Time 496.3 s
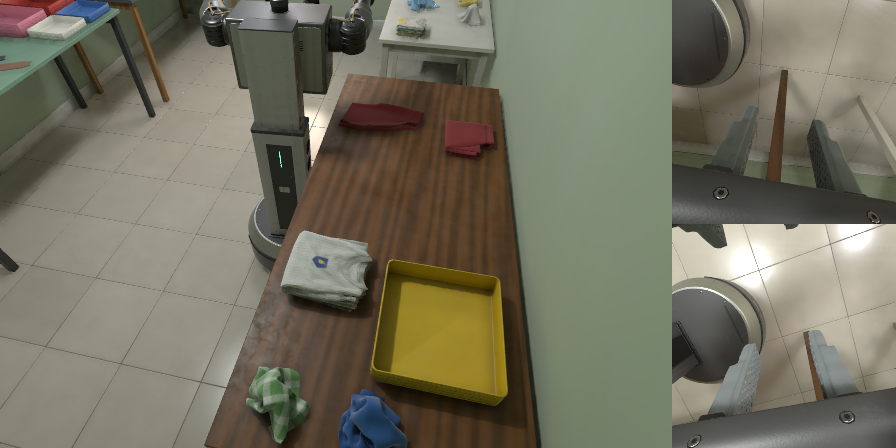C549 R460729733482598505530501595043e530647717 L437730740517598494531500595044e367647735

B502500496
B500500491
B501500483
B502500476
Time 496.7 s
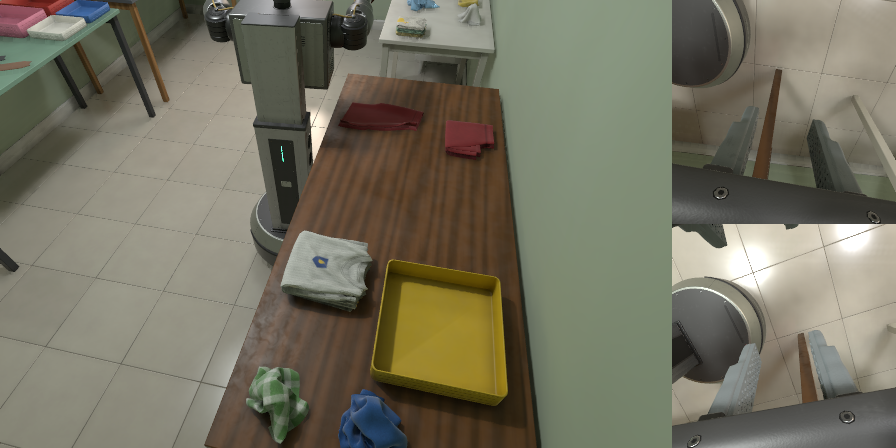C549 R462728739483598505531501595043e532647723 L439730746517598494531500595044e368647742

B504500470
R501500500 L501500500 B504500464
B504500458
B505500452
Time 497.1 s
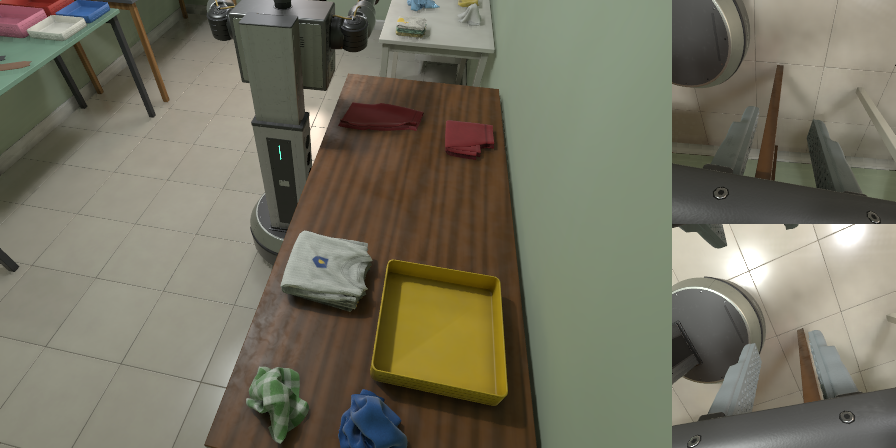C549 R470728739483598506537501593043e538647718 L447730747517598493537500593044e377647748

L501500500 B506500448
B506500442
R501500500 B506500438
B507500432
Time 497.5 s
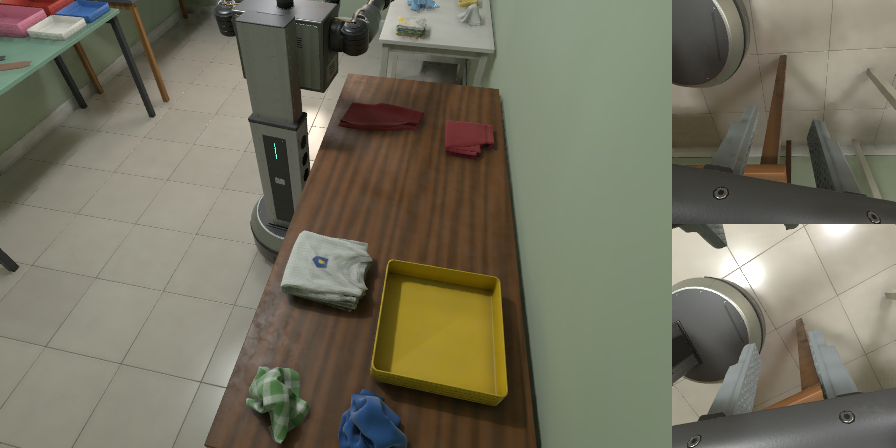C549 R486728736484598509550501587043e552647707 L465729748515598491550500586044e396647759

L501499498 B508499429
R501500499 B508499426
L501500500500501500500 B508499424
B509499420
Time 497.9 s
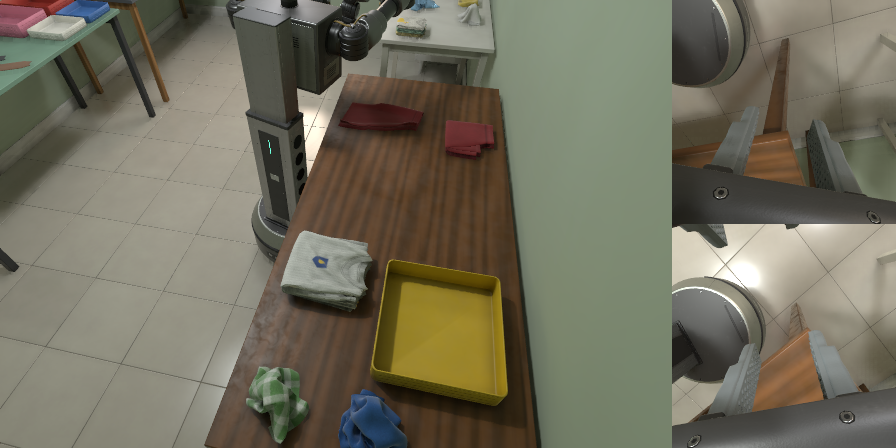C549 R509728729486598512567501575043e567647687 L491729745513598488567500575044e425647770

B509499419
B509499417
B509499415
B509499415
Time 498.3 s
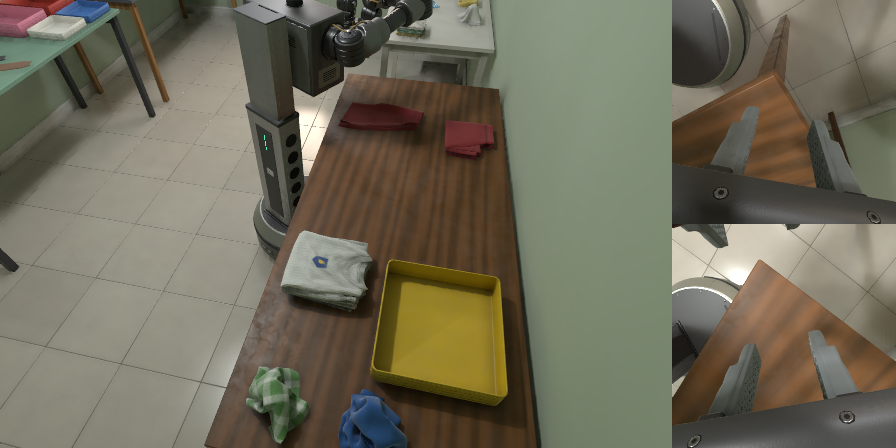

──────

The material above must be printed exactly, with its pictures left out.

Time 496.3 s
C549 R460729733482598505530501595043e530647717 L437730740517598494531500595044e367647735

B502500496
B500500491
B501500483
B502500476
Time 496.7 s
C549 R462728739483598505531501595043e532647723 L439730746517598494531500595044e368647742

B504500470
R501500500 L501500500 B504500464
B504500458
B505500452
Time 497.1 s
C549 R470728739483598506537501593043e538647718 L447730747517598493537500593044e377647748

L501500500 B506500448
B506500442
R501500500 B506500438
B507500432
Time 497.5 s
C549 R486728736484598509550501587043e552647707 L465729748515598491550500586044e396647759

L501499498 B508499429
R501500499 B508499426
L501500500500501500500 B508499424
B509499420
Time 497.9 s
C549 R509728729486598512567501575043e567647687 L491729745513598488567500575044e425647770

B509499419
B509499417
B509499415
B509499415
Time 498.3 s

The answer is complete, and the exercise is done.